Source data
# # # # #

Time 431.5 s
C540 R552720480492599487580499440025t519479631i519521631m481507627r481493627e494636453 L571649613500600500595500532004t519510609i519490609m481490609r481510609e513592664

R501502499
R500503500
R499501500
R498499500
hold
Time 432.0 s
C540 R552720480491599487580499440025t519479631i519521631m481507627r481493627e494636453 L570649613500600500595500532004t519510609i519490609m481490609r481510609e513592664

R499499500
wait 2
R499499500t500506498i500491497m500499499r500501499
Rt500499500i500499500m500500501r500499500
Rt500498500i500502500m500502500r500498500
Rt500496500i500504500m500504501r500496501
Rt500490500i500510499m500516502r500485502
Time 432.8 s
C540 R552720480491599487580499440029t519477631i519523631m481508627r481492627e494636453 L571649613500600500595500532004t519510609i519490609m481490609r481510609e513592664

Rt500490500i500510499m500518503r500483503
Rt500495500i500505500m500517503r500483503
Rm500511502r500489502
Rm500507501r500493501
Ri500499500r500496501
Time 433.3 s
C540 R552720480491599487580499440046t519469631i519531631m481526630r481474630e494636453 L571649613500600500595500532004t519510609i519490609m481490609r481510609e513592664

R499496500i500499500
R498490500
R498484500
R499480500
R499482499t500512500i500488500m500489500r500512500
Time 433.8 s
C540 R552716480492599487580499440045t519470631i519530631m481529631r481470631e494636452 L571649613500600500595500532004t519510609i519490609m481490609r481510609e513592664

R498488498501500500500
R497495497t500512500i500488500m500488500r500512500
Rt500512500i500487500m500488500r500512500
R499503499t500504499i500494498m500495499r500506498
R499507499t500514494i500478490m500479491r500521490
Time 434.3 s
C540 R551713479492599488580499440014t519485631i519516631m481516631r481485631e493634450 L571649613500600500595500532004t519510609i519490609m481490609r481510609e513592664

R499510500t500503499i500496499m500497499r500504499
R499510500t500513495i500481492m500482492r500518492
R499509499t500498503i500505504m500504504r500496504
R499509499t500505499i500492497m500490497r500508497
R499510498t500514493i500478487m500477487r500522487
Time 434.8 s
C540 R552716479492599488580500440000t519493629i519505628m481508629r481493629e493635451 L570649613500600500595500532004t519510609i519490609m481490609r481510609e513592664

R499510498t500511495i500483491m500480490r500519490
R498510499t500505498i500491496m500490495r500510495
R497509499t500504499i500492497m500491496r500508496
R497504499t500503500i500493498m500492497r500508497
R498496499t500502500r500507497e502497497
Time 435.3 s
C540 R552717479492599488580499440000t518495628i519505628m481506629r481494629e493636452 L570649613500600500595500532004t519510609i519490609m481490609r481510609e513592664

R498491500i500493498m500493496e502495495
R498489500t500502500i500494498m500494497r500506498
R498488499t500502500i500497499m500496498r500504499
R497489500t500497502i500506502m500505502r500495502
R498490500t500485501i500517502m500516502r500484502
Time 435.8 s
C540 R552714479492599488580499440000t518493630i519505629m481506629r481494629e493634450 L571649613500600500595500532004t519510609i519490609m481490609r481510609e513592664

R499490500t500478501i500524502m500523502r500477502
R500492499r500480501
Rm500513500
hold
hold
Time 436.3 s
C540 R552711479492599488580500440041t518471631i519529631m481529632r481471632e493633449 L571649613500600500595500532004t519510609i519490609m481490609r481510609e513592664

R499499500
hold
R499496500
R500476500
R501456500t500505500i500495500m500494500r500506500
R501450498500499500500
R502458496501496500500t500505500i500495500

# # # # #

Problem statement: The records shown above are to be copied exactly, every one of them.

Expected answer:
Time 431.5 s
C540 R552720480492599487580499440025t519479631i519521631m481507627r481493627e494636453 L571649613500600500595500532004t519510609i519490609m481490609r481510609e513592664

R501502499
R500503500
R499501500
R498499500
hold
Time 432.0 s
C540 R552720480491599487580499440025t519479631i519521631m481507627r481493627e494636453 L570649613500600500595500532004t519510609i519490609m481490609r481510609e513592664

R499499500
wait 2
R499499500t500506498i500491497m500499499r500501499
Rt500499500i500499500m500500501r500499500
Rt500498500i500502500m500502500r500498500
Rt500496500i500504500m500504501r500496501
Rt500490500i500510499m500516502r500485502
Time 432.8 s
C540 R552720480491599487580499440029t519477631i519523631m481508627r481492627e494636453 L571649613500600500595500532004t519510609i519490609m481490609r481510609e513592664

Rt500490500i500510499m500518503r500483503
Rt500495500i500505500m500517503r500483503
Rm500511502r500489502
Rm500507501r500493501
Ri500499500r500496501
Time 433.3 s
C540 R552720480491599487580499440046t519469631i519531631m481526630r481474630e494636453 L571649613500600500595500532004t519510609i519490609m481490609r481510609e513592664

R499496500i500499500
R498490500
R498484500
R499480500
R499482499t500512500i500488500m500489500r500512500
Time 433.8 s
C540 R552716480492599487580499440045t519470631i519530631m481529631r481470631e494636452 L571649613500600500595500532004t519510609i519490609m481490609r481510609e513592664

R498488498501500500500
R497495497t500512500i500488500m500488500r500512500
Rt500512500i500487500m500488500r500512500
R499503499t500504499i500494498m500495499r500506498
R499507499t500514494i500478490m500479491r500521490
Time 434.3 s
C540 R551713479492599488580499440014t519485631i519516631m481516631r481485631e493634450 L571649613500600500595500532004t519510609i519490609m481490609r481510609e513592664

R499510500t500503499i500496499m500497499r500504499
R499510500t500513495i500481492m500482492r500518492
R499509499t500498503i500505504m500504504r500496504
R499509499t500505499i500492497m500490497r500508497
R499510498t500514493i500478487m500477487r500522487
Time 434.8 s
C540 R552716479492599488580500440000t519493629i519505628m481508629r481493629e493635451 L570649613500600500595500532004t519510609i519490609m481490609r481510609e513592664

R499510498t500511495i500483491m500480490r500519490
R498510499t500505498i500491496m500490495r500510495
R497509499t500504499i500492497m500491496r500508496
R497504499t500503500i500493498m500492497r500508497
R498496499t500502500r500507497e502497497
Time 435.3 s
C540 R552717479492599488580499440000t518495628i519505628m481506629r481494629e493636452 L570649613500600500595500532004t519510609i519490609m481490609r481510609e513592664

R498491500i500493498m500493496e502495495
R498489500t500502500i500494498m500494497r500506498
R498488499t500502500i500497499m500496498r500504499
R497489500t500497502i500506502m500505502r500495502
R498490500t500485501i500517502m500516502r500484502
Time 435.8 s
C540 R552714479492599488580499440000t518493630i519505629m481506629r481494629e493634450 L571649613500600500595500532004t519510609i519490609m481490609r481510609e513592664

R499490500t500478501i500524502m500523502r500477502
R500492499r500480501
Rm500513500
hold
hold
Time 436.3 s
C540 R552711479492599488580500440041t518471631i519529631m481529632r481471632e493633449 L571649613500600500595500532004t519510609i519490609m481490609r481510609e513592664

R499499500
hold
R499496500
R500476500
R501456500t500505500i500495500m500494500r500506500
R501450498500499500500
R502458496501496500500t500505500i500495500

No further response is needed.